Geologist Steve Quane, a physical sciences tutor at Quest University, says he thinks about the vulnerability of the Porteau Bluffs every time he drives by them.
He says despite the work done by the province, another slide is likely in the area at some point.

“But if you think about the amount of rock so adjacent to the highway, I don’t know that we can engineer out way out of potential rockfall,” he said.

Large linear cracks in the rock make the bluffs particularly prone to slides, according to Quane.

“What you see as you are driving right next to it are very large fractures,” he explained.

“They are through-going for one, so quite extensive and they are actually sloped down toward the road.”

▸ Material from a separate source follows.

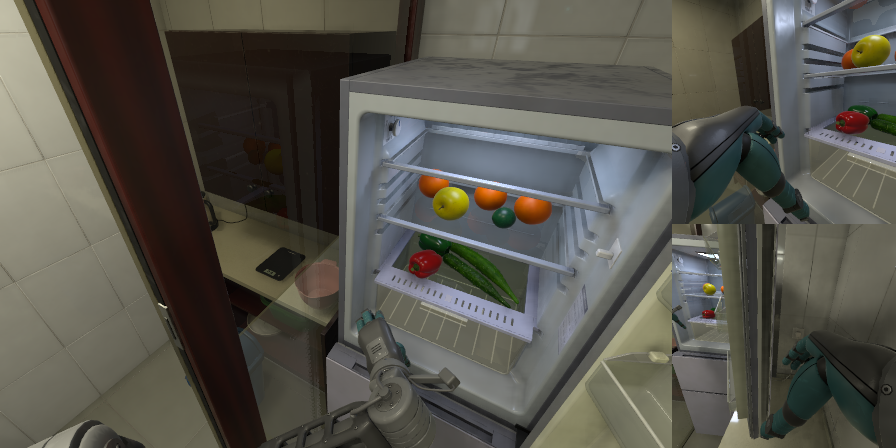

If anything gives way above, rock is prone to come down onto the highway, he added.

The fractures were created over a long period of time, through a process of, put simply, exfoliation.

“Almost like the peeling of an onion,” he said. “The rocks become weaker as they are exposed on the earth’s surface and then our normal weathering processes — wind and water and ice, freeze-thaw — start occurring in these weaknesses and this is where things become more problematic, as gravity acts on them.”

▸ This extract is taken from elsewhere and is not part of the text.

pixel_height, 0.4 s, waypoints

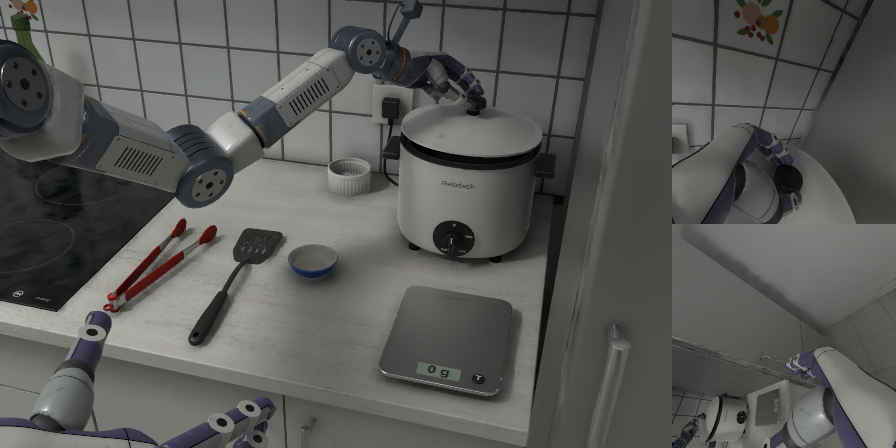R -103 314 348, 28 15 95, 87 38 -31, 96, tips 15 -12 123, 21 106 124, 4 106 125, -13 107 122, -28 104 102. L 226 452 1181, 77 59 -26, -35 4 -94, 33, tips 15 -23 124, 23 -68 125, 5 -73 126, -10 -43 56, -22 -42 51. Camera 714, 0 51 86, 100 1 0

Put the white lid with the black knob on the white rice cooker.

Mayor Patricia Heintzman was out of town at the time of the 2008 slide but remembers the resulting concern over the highway not being in shape for the Olympics.

“Everyone was freaking out that if this should happen during the Olympics, it would crash the whole experience,” she recently recalled, adding that the safety of the highway, especially at Porteau Bluffs has been a long-standing issue.  “Those slabs are on quite an angle, almost stacked, and so it is a precarious geological zone — period.”

Heintzman acknowledged a lot of money and effort was spent to improve the Sea to Sky Highway and to bolster the emergency ferry terminals at Darrell Bay and Porteau Cove.

The only other option for the province would have been to route the road through the mountains, which wasn’t very practical.

Heintzman echoed the sentiment of Bourgh that drivers need to respect the power of nature and the landscape along the highway.

“People have to realize this is a mountain, ocean highway. It is twisty and turny. It gets inclement weather; it fogs over at night, the bridges can be icy. You are in a mountain environment, but because it is such a wide almost parkway-type highway now, people sort of take it for granted. But it is a mountain highway — a tremendously challenging road and people need to respect that.”